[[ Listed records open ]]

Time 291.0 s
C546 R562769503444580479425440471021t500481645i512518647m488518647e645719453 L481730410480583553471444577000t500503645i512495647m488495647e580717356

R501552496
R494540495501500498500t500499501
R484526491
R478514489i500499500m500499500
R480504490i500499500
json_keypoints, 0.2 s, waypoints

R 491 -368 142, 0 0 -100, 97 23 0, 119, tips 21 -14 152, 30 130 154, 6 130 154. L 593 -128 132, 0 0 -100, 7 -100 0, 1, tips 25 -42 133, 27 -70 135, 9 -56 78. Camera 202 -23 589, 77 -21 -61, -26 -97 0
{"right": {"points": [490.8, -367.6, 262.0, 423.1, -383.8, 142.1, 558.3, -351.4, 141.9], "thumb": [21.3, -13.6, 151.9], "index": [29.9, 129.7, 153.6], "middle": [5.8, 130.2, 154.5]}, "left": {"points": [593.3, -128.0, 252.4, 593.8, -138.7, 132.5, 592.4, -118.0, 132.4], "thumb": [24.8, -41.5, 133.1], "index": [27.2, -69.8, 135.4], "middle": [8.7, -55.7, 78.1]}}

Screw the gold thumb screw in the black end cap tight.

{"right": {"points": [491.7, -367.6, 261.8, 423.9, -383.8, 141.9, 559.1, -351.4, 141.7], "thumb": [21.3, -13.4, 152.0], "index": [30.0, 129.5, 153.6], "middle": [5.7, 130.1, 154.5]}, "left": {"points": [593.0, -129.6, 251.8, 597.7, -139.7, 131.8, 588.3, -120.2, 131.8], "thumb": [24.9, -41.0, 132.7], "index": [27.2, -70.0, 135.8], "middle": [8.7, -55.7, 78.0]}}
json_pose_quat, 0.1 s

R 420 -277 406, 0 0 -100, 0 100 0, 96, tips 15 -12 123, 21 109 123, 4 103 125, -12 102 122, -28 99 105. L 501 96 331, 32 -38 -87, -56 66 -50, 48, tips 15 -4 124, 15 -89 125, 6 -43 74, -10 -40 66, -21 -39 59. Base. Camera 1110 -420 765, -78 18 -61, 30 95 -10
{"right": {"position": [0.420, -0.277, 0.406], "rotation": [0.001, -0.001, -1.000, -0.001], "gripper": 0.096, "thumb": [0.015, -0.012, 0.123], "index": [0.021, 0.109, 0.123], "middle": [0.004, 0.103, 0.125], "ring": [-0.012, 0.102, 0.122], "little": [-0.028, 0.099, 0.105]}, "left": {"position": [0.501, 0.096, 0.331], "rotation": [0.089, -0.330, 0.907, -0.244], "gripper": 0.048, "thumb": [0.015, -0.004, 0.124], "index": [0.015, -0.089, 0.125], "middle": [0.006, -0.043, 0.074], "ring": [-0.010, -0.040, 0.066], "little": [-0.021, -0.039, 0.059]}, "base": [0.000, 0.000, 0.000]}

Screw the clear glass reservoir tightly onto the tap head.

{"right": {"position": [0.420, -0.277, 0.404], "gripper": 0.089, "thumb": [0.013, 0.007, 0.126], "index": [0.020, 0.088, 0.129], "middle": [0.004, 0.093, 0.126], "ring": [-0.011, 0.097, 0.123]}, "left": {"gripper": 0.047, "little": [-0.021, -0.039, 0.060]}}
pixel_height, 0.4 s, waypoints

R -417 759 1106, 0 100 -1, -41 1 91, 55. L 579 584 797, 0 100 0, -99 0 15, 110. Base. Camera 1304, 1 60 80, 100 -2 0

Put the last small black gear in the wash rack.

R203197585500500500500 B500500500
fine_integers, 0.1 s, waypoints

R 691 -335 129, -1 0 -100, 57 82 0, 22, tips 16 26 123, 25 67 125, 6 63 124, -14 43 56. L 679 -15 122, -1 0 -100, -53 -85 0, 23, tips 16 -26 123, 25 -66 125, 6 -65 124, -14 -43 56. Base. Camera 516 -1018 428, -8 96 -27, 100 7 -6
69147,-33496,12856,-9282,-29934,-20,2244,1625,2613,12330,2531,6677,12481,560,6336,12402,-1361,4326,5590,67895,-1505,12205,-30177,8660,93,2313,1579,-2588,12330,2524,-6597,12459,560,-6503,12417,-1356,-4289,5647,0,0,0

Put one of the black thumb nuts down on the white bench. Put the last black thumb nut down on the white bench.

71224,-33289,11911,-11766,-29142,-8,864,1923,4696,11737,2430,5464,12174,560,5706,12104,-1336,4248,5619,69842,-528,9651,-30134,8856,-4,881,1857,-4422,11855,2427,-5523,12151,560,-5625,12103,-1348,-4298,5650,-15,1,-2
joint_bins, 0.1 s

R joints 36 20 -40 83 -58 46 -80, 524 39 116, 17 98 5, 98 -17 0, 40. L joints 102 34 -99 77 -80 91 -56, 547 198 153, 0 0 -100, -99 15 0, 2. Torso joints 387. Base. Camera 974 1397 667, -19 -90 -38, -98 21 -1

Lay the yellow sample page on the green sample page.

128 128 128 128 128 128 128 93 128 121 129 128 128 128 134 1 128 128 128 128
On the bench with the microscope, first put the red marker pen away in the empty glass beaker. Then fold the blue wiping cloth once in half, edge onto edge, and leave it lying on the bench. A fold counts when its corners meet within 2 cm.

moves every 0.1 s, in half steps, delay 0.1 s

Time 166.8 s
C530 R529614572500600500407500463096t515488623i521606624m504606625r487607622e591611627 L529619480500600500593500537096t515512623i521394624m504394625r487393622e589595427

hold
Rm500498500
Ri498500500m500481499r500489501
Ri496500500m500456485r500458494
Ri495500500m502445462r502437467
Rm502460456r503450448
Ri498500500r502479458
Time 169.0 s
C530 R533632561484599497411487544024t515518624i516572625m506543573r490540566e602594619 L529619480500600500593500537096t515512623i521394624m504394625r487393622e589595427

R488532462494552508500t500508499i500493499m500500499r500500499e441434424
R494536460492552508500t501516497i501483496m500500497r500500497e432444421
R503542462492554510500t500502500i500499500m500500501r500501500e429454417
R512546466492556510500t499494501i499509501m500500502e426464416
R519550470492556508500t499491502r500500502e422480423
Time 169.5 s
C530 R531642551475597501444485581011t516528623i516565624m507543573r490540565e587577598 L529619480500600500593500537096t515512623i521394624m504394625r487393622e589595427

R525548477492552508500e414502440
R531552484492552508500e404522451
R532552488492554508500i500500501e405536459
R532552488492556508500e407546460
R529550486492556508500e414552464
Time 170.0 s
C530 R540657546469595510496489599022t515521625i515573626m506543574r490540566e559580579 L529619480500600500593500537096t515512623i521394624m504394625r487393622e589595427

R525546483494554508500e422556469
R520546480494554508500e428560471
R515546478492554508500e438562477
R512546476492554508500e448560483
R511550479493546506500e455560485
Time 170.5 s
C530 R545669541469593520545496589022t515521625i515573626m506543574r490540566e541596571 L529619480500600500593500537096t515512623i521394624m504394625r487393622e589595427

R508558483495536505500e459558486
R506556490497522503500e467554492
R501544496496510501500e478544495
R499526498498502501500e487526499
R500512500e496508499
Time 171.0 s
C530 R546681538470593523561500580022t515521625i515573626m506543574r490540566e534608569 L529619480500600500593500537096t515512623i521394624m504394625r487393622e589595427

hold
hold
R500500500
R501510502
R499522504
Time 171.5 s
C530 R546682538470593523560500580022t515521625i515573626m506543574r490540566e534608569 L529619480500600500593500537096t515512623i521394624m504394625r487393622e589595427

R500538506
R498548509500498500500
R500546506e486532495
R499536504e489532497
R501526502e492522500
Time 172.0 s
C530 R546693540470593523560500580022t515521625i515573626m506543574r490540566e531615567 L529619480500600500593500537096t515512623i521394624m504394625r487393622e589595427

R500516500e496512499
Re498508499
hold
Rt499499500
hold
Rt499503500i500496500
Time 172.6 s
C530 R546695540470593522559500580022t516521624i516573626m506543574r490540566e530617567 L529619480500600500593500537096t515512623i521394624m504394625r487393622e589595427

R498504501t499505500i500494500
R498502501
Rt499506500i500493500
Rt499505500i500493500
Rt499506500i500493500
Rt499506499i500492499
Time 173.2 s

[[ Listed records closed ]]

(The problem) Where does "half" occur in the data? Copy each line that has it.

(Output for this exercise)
On the bench with the microscope, first put the red marker pen away in the empty glass beaker. Then fold the blue wiping cloth once in half, edge onto edge, and leave it lying on the bench. A fold counts when its corners meet within 2 cm.
moves every 0.1 s, in half steps, delay 0.1 s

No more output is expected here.